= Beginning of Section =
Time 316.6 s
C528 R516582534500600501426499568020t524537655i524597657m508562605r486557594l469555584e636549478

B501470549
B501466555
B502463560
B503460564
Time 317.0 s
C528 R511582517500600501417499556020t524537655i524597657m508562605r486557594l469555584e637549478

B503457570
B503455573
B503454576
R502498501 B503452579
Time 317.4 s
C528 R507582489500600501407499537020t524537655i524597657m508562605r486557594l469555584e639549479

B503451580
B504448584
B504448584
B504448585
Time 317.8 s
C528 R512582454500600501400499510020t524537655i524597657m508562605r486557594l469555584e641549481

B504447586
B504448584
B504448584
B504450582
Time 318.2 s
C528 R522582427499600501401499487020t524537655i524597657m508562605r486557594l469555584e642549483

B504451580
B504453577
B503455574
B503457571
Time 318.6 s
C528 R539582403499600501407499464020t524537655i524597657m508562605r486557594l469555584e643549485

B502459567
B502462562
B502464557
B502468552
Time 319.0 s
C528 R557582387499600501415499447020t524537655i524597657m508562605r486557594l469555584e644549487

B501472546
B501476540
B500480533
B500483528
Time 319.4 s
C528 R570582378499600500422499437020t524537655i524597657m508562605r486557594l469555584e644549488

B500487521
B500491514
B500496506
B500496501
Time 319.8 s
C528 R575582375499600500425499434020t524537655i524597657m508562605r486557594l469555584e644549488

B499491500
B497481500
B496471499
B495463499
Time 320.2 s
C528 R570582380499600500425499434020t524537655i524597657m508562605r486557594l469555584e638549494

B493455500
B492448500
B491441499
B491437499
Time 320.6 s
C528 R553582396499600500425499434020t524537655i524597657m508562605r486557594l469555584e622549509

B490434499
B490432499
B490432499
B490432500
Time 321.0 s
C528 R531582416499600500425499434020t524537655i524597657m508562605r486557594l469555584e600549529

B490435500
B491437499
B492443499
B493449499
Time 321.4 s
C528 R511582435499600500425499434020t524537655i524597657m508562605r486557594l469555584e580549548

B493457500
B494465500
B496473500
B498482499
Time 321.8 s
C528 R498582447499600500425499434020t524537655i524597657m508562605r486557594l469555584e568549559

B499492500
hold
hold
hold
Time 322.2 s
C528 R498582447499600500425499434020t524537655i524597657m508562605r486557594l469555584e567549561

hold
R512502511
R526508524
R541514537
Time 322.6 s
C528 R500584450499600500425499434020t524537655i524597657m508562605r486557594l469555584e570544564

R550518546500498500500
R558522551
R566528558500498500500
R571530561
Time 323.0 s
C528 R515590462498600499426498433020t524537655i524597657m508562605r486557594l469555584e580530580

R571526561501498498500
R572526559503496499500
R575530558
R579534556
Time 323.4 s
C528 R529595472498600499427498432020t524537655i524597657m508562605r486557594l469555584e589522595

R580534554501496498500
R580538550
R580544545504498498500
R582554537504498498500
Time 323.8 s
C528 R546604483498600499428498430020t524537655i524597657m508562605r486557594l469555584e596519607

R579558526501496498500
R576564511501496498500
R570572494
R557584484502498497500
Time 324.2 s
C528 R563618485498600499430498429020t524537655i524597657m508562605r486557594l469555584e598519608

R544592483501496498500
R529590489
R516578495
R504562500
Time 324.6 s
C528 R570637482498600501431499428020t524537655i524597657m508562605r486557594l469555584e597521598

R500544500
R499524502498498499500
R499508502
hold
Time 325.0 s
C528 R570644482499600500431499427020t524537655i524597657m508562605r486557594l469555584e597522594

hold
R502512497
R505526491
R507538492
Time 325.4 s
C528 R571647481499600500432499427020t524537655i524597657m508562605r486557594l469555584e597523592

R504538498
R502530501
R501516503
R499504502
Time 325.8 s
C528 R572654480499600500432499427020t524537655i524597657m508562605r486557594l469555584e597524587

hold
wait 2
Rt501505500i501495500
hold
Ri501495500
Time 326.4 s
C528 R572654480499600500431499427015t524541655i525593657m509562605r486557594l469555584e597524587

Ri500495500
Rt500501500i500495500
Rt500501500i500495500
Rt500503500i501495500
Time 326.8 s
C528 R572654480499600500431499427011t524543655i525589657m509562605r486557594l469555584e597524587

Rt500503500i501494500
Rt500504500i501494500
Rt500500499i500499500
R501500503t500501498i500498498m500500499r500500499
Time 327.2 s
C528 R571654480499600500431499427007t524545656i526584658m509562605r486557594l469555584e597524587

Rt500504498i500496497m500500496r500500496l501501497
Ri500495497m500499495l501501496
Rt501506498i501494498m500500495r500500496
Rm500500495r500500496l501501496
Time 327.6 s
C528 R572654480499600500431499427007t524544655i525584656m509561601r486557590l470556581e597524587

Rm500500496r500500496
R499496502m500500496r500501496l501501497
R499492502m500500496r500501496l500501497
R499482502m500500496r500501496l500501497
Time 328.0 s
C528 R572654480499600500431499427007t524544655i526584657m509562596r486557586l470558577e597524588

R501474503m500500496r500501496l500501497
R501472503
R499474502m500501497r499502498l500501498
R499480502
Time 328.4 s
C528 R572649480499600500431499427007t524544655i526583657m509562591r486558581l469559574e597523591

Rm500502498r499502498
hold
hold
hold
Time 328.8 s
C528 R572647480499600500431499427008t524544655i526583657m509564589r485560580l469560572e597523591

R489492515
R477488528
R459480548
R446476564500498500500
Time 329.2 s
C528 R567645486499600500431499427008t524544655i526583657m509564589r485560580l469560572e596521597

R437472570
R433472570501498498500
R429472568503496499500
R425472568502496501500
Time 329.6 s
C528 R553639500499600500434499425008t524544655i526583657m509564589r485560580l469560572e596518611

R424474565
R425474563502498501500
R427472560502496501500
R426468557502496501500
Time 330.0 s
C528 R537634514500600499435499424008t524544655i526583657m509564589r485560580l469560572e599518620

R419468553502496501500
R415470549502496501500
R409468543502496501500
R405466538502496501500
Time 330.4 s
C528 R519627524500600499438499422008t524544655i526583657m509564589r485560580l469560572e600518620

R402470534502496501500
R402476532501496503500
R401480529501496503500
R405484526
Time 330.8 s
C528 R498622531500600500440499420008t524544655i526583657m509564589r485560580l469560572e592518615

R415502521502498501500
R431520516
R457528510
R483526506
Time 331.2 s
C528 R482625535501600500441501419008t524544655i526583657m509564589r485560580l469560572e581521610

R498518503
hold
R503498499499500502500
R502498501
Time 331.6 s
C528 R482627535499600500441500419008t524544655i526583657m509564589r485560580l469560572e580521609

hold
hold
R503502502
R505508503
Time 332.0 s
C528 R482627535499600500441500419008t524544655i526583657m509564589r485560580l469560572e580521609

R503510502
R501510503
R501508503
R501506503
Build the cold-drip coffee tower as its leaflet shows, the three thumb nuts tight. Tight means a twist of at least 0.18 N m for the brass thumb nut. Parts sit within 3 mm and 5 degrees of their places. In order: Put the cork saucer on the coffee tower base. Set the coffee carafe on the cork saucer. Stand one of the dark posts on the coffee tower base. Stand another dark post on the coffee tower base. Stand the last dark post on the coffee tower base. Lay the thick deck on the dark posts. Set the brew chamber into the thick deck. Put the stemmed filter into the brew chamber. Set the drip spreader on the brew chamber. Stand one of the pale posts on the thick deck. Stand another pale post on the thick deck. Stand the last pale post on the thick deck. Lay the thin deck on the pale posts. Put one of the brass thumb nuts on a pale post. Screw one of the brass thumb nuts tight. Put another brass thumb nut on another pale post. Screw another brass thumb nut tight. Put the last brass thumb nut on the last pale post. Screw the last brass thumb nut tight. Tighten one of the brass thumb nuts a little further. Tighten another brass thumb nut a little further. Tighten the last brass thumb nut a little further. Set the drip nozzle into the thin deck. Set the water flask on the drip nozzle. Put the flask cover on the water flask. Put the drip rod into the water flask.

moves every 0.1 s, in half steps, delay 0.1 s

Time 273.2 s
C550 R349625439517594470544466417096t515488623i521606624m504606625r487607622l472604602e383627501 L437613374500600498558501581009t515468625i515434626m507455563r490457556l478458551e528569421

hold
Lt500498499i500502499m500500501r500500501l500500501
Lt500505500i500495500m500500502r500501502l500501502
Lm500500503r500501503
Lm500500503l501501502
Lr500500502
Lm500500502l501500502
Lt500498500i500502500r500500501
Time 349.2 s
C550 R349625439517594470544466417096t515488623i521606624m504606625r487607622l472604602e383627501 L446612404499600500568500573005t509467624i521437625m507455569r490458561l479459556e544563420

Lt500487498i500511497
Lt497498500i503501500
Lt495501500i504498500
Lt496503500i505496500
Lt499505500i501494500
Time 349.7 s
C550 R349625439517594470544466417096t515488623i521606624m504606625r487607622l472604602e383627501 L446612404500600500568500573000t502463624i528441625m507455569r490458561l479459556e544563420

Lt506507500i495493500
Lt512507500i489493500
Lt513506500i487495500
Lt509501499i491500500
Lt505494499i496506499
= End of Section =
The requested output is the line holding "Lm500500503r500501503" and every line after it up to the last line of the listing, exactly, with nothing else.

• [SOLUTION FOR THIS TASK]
Lm500500503r500501503
Lm500500503l501501502
Lr500500502
Lm500500502l501500502
Lt500498500i500502500r500500501
Time 349.2 s
C550 R349625439517594470544466417096t515488623i521606624m504606625r487607622l472604602e383627501 L446612404499600500568500573005t509467624i521437625m507455569r490458561l479459556e544563420

Lt500487498i500511497
Lt497498500i503501500
Lt495501500i504498500
Lt496503500i505496500
Lt499505500i501494500
Time 349.7 s
C550 R349625439517594470544466417096t515488623i521606624m504606625r487607622l472604602e383627501 L446612404500600500568500573000t502463624i528441625m507455569r490458561l479459556e544563420

Lt506507500i495493500
Lt512507500i489493500
Lt513506500i487495500
Lt509501499i491500500
Lt505494499i496506499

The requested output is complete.